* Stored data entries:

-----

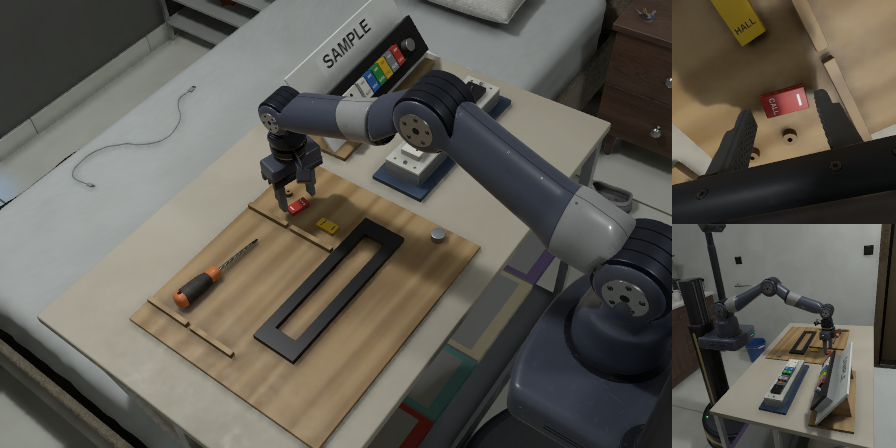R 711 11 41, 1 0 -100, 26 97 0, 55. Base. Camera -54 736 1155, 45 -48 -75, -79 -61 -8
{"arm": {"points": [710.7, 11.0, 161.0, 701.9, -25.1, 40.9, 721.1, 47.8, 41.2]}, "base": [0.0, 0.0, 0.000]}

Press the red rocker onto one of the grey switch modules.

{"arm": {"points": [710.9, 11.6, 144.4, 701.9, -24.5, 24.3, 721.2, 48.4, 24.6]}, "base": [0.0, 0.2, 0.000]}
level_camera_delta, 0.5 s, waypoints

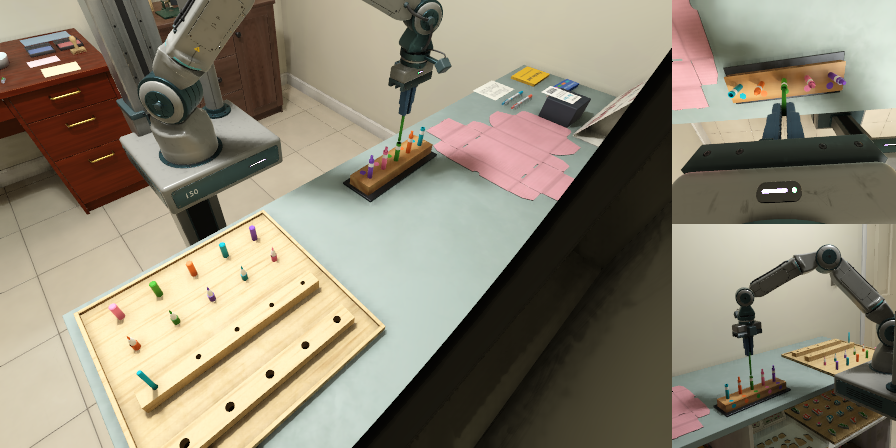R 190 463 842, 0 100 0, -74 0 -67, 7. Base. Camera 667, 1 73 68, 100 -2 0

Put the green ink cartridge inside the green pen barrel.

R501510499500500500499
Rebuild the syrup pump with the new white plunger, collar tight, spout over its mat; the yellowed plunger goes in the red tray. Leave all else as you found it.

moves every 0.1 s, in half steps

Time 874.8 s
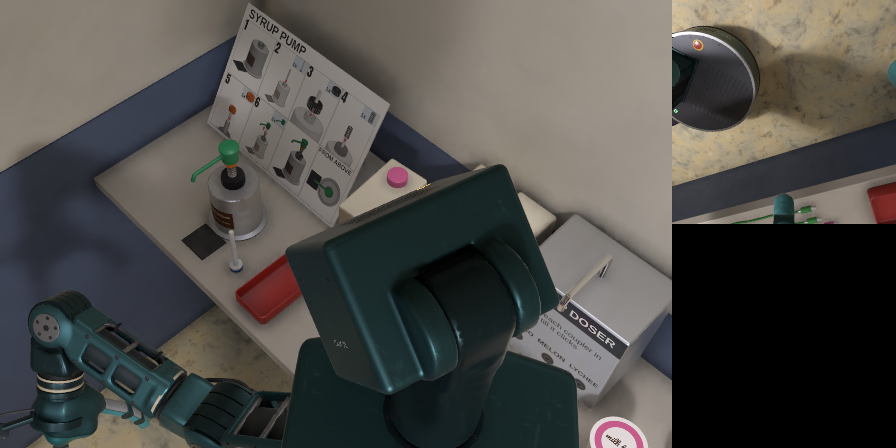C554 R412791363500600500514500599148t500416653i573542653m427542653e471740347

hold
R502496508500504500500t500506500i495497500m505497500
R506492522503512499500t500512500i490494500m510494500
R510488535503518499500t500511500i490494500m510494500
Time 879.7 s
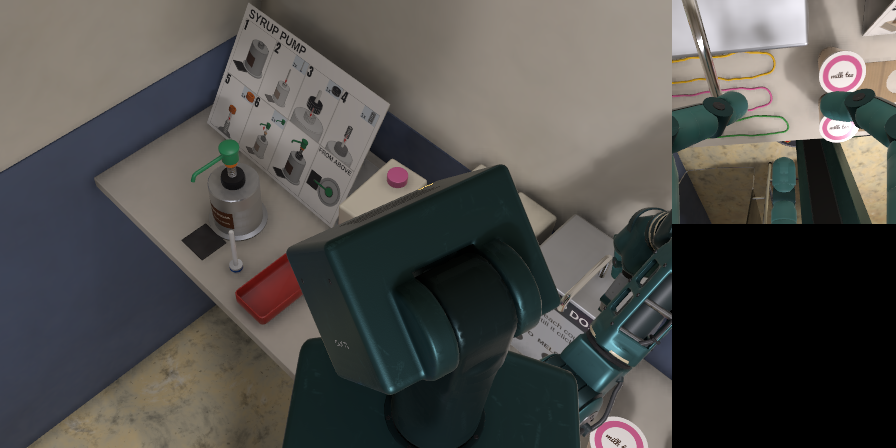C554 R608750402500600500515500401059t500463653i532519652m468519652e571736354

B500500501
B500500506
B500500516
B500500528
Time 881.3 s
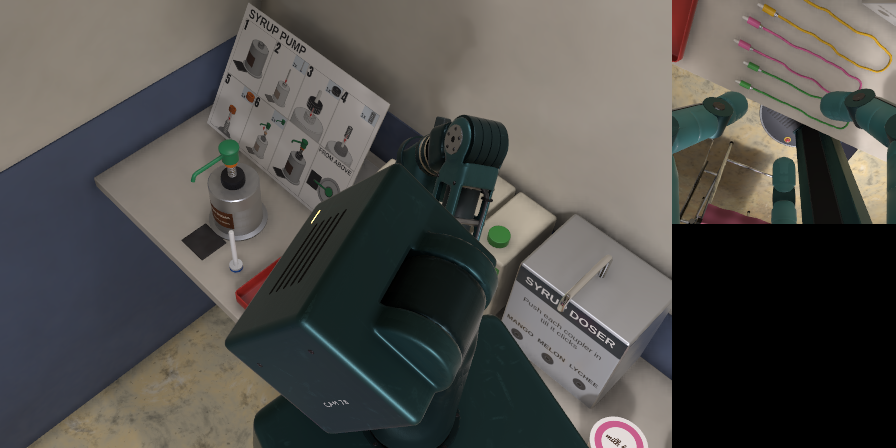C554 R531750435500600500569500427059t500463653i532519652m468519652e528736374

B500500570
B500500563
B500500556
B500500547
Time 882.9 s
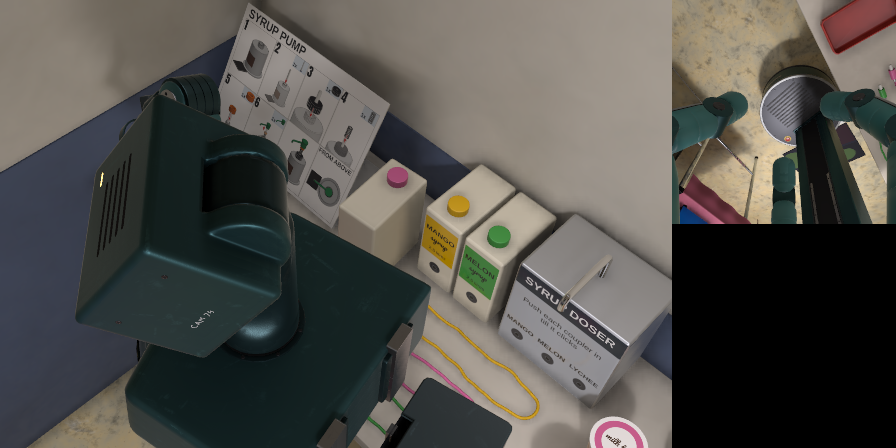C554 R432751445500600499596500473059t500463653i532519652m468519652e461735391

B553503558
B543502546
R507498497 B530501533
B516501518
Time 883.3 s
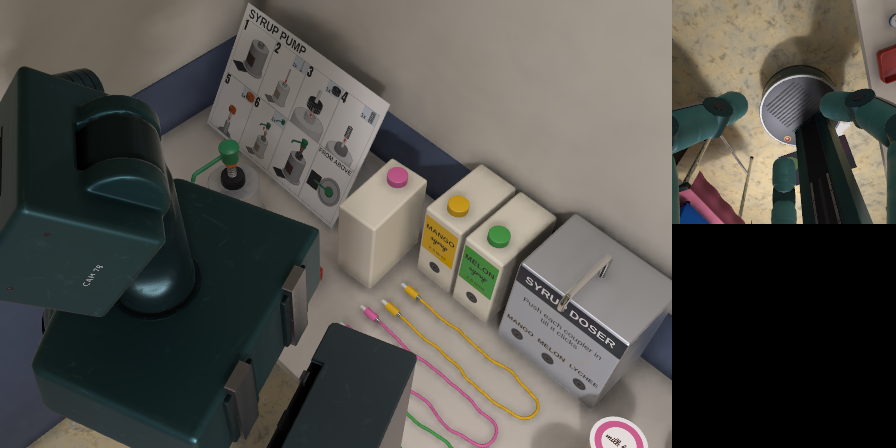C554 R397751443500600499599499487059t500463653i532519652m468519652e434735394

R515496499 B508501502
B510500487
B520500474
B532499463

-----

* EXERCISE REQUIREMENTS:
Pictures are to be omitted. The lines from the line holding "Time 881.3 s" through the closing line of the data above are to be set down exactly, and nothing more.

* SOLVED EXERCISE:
Time 881.3 s
C554 R531750435500600500569500427059t500463653i532519652m468519652e528736374

B500500570
B500500563
B500500556
B500500547
Time 882.9 s
C554 R432751445500600499596500473059t500463653i532519652m468519652e461735391

B553503558
B543502546
R507498497 B530501533
B516501518
Time 883.3 s
C554 R397751443500600499599499487059t500463653i532519652m468519652e434735394

R515496499 B508501502
B510500487
B520500474
B532499463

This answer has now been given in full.